Memray is a memory profiler that was developed at Bloomberg and is now open source. It can track memory allocations in Python code, including native extensions and the Python interpreter itself. Memory profiling is a strong tool for understanding how a program utilises memory and, as a result, detecting memory leaks or determining which areas of the program consume the most memory.
In contrast to sampling memory profilers like py-spy, Memray can track every function call, including calls into C/C++ libraries, and display the call stack in detail. Bloomberg claims that this does not come at the sacrifice of performance, with profiling only slowing down interpreted code by a little amount. However, native code profiling is slower and must be enabled directly.
Memray may generate a variety of reports based on the acquired memory consumption data, including flame graphs, which are valuable for rapidly and precisely identifying the most common code-paths.

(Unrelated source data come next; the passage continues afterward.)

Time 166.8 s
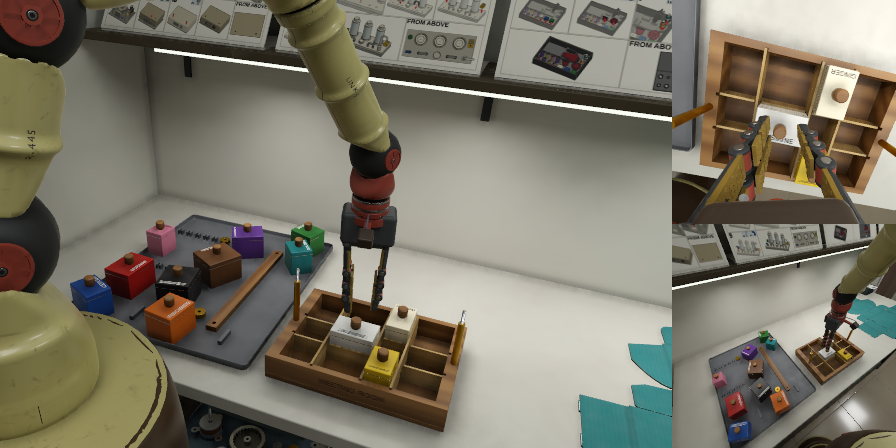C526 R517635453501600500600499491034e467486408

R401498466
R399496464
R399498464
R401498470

According to Yury Selivanov, co-founder and CEO of EgdeDB, the tool gives previously unavailable insights into Python applications. Memray can be used to execute and profile a Python application from the command line:
- $ python3 -m memray run -o output.bin my_script.py
- $ python3 -m memray flamegraph output.bin
Alternatively, you can use pytest-memray to integrate Memray into your test suite. You can also profile all C/C++ calls with the —native command line option, or analyse memory allocation in real time while a programme is executing with the —live command line option. Memray can be installed with python3 -m pip install memray on a Linux x86/64 system.